The Casa Orgánica completed in 1984 in the shape of a shark, half-submerged in a hillside, covered in vegetation is a labyrinth of carpeted oval passages, snail-shell windows, and rooms that open into each other like chambers of a nautilus shell. Senosiain lived here with his family; now his daughter Natalia helps manage the tours. Famous visitors have included Dua Lipa, drawn as anyone with eyes would be, by a building that looks like it came from another universe and feels, impossibly, like a womb.
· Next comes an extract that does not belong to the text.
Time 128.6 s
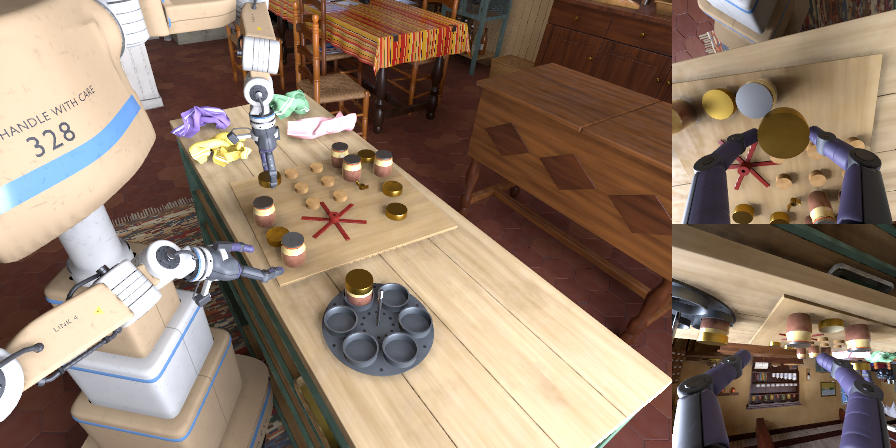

A short drive away, El Nido de Quetzalcóatl, the Serpent's Nest, is a 165-foot serpentine residential complex of ten apartments built into the natural caves and ravines of the terrain. The serpent's gaping concrete mouth is formed from the site's largest cave. Two apartments are available on Airbnb; demand is extraordinary and waiting lists are long. Book the moment dates become available.

How to Book

Casa Orgánica: Book ahead as tickets sell out quickly at casaorganica.com.mx. Open Wednesday–Saturday; English tours at 10:30am. Cost approximately 480 MXN (~$28). Arrive by Uber (30–40 minutes from central CDMX).

El Nido de Quetzalcóatl (Airbnb): Search "Nido de Quetzalcoatl" on Airbnb. Two units available; book as early as possible. Typically booked a year in advance.

Full Senosiain Tour: The Traveling Beetle (thetravelingbeetle.com) offers a 4.5-hour organic architecture tour covering Casa Orgánica, the Conjunto Satélite, Parque Quetzalcóatl, and Senosiain's private model collection. Highly recommended as a standalone Mexico City day. Also available as an Airbnb Experience: "Mosaic Workshop and Organic Architecture Tour" combines a tour of Casa Orgánica with a hands-on mosaic-making workshop.

+ Further Afield — Essential Additions

Beyond the List: Four More Worth the Journey

For the Truly Committed Design Traveler

Parc Güell & Casa Batlló, Barcelona: Antoni Gaudí's organic architecture, the original inspiration for both the Tarot Garden and Senosiain's work, remains without parallel. Casa Batlló on the Passeig de Gràcia (bookable at casabatllo.es) offers evening "magic night" visits and even overnight stays. Parc Güell requires advance ticket booking at parkguell.barcelona.

Fundación Stiftung Beyeler, Basel, Switzerland: Renzo Piano's masterwork of a museum building, set in a park of Monet's water lilies, is considered one of the most beautiful museum experiences in the world. With a current Yayoi Kusama exhibition not to be missed. More architecture than art - except that here, the two are genuinely inseparable. Book at fondationbeyeler.ch.

Lotusland, Santa Barbara, California: The private garden estate of Polish opera singer Ganna Walska is a 37-acre botanical wonderland of cycads, succulents, and topiary a self-made surrealist environment that rivals the Tarot Garden in ambition and exceeds it in botanical rarity. Strict visitor limits; book months ahead at lotusland.org.

The Glass House, New Canaan, Connecticut: Philip Johnson's transparent masterpiece in which he lived, famously, without any privacy whatsoever, is now a National Trust site offering tours of the house, its underground art gallery, and the landscape works spread across the 49-acre estate. Book at philipjohnsonglasshouse.org.